The majority of current weed species classification methods also lean towards weed control in cropping applications7,28,29,30, where classification using machine vision is simple because the land is often flat, vegetation homogeneous and the light conditions are controlled. Classification of weeds in rangeland environments, however, has been largely ignored. Rangeland environments pose unique challenges for weed management and classification because they are remote and extensive, with rough and uneven terrain, and complex target backgrounds. Furthermore, many different species of weeds and native plants may also be present in the same area, all at varying distances from the camera, each experiencing different levels of light and shade, with some weeds being entirely hidden. To allow the classification methods deployed in this environment any chance of success, site-specific and highly variable weed species image datasets are needed.

Liaison with land care groups and property owners across northern Australia led to the selection of eight target weed species for the the collection of a large weed species image dataset; (1) chinee apple (Ziziphus mauritiana), (2) lantana (Lantana camara), (3) parkinsonia (Parkinsonia aculeata), (4) parthenium (Parthenium hysterophorus), (5) prickly acacia (Vachellia nilotica), (6) rubber vine (Cryptostegia grandiflora), (7) siam weed (Chromolaena odorata) and (8) snake weed (Stachytarpheta spp.). These species were selected because of their suitability for foliar herbicide spraying, and their notoriety for invasiveness and damaging impact to rural Australia.

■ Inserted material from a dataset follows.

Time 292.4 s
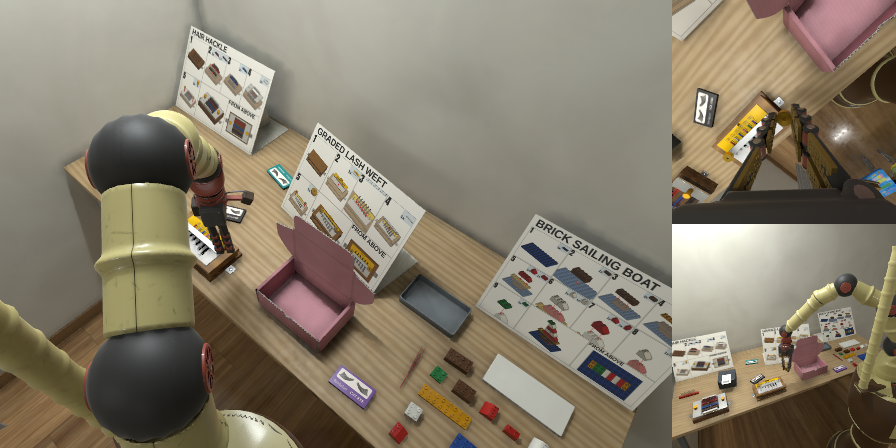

Five of the eight species have been targeted by the Australian Government as Weeds of National Significance in a bid to limit their potential spread and socio-economic impacts31.

In this study, we present the DeepWeeds dataset, containing 17,509 images of eight different weed species labelled by humans. The images were collected in situ from eight rangeland environments across northern Australia. Furthermore, we train a deep learning image classifier to identify the species that are present in each image; and validate the real time performance of the classifier. We anticipate that the dataset and our classification results will inspire further research into the classification of rangeland weeds under realistic conditions as would be experienced by an autonomous weed control robot.

Methods

Data collection platform

The first goal of this work was the collection of a large labelled image dataset to facilitate the classification of a variety of weed species for robotic weed control. The emerging trend of deep learning for object detection and classification necessitates its use for this task. As a result, careful consideration was taken for key factors to aid the learning process. These factors include: the optical system, scene variability, dataset size, weed targets, weed locations, negative samples, image metadata and labelling.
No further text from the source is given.